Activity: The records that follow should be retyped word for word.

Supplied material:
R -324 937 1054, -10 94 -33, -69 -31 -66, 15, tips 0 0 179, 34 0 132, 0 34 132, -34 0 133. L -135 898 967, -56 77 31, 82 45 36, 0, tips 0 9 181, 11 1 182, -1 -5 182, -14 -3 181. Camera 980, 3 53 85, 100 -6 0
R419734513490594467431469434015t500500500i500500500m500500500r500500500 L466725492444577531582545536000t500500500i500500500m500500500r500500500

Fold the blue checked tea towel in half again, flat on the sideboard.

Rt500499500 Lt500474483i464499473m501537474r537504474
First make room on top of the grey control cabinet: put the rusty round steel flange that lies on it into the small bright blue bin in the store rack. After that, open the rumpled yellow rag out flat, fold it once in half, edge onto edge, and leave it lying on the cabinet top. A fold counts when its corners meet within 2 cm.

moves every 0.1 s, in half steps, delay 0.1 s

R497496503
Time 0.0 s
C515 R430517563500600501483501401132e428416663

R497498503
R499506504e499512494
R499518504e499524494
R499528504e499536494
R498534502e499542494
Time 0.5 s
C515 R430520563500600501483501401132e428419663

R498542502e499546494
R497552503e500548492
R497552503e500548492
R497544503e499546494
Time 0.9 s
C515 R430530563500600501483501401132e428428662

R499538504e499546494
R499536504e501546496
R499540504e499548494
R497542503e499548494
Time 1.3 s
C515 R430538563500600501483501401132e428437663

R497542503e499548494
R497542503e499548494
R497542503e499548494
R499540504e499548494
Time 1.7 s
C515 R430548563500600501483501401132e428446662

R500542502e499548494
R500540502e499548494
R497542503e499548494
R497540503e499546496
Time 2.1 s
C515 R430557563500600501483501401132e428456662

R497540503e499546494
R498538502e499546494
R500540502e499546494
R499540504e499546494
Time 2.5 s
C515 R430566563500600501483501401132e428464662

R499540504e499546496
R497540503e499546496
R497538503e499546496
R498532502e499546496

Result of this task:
R -324 937 1054, -10 94 -33, -69 -31 -66, 15, tips 0 0 179, 34 0 132, 0 34 132, -34 0 133. L -135 898 967, -56 77 31, 82 45 36, 0, tips 0 9 181, 11 1 182, -1 -5 182, -14 -3 181. Camera 980, 3 53 85, 100 -6 0
R419734513490594467431469434015t500500500i500500500m500500500r500500500 L466725492444577531582545536000t500500500i500500500m500500500r500500500

Fold the blue checked tea towel in half again, flat on the sideboard.

Rt500499500 Lt500474483i464499473m501537474r537504474
First make room on top of the grey control cabinet: put the rusty round steel flange that lies on it into the small bright blue bin in the store rack. After that, open the rumpled yellow rag out flat, fold it once in half, edge onto edge, and leave it lying on the cabinet top. A fold counts when its corners meet within 2 cm.

moves every 0.1 s, in half steps, delay 0.1 s

R497496503
Time 0.0 s
C515 R430517563500600501483501401132e428416663

R497498503
R499506504e499512494
R499518504e499524494
R499528504e499536494
R498534502e499542494
Time 0.5 s
C515 R430520563500600501483501401132e428419663

R498542502e499546494
R497552503e500548492
R497552503e500548492
R497544503e499546494
Time 0.9 s
C515 R430530563500600501483501401132e428428662

R499538504e499546494
R499536504e501546496
R499540504e499548494
R497542503e499548494
Time 1.3 s
C515 R430538563500600501483501401132e428437663

R497542503e499548494
R497542503e499548494
R497542503e499548494
R499540504e499548494
Time 1.7 s
C515 R430548563500600501483501401132e428446662

R500542502e499548494
R500540502e499548494
R497542503e499548494
R497540503e499546496
Time 2.1 s
C515 R430557563500600501483501401132e428456662

R497540503e499546494
R498538502e499546494
R500540502e499546494
R499540504e499546494
Time 2.5 s
C515 R430566563500600501483501401132e428464662

R499540504e499546496
R497540503e499546496
R497538503e499546496
R498532502e499546496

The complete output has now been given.